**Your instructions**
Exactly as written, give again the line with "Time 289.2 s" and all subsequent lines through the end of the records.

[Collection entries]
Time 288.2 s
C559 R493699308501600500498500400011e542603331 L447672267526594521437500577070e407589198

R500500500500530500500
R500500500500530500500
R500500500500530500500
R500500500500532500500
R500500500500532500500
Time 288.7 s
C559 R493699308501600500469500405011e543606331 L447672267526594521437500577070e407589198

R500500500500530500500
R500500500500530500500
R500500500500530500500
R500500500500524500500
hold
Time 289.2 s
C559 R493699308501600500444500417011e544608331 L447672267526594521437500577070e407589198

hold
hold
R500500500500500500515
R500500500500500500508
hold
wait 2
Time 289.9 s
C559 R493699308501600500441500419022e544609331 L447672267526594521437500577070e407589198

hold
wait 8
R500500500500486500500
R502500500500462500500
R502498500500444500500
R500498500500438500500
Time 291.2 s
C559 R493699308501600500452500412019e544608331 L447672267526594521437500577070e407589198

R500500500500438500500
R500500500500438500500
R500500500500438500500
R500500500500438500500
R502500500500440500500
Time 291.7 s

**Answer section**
Time 289.2 s
C559 R493699308501600500444500417011e544608331 L447672267526594521437500577070e407589198

hold
hold
R500500500500500500515
R500500500500500500508
hold
wait 2
Time 289.9 s
C559 R493699308501600500441500419022e544609331 L447672267526594521437500577070e407589198

hold
wait 8
R500500500500486500500
R502500500500462500500
R502498500500444500500
R500498500500438500500
Time 291.2 s
C559 R493699308501600500452500412019e544608331 L447672267526594521437500577070e407589198

R500500500500438500500
R500500500500438500500
R500500500500438500500
R500500500500438500500
R502500500500440500500
Time 291.7 s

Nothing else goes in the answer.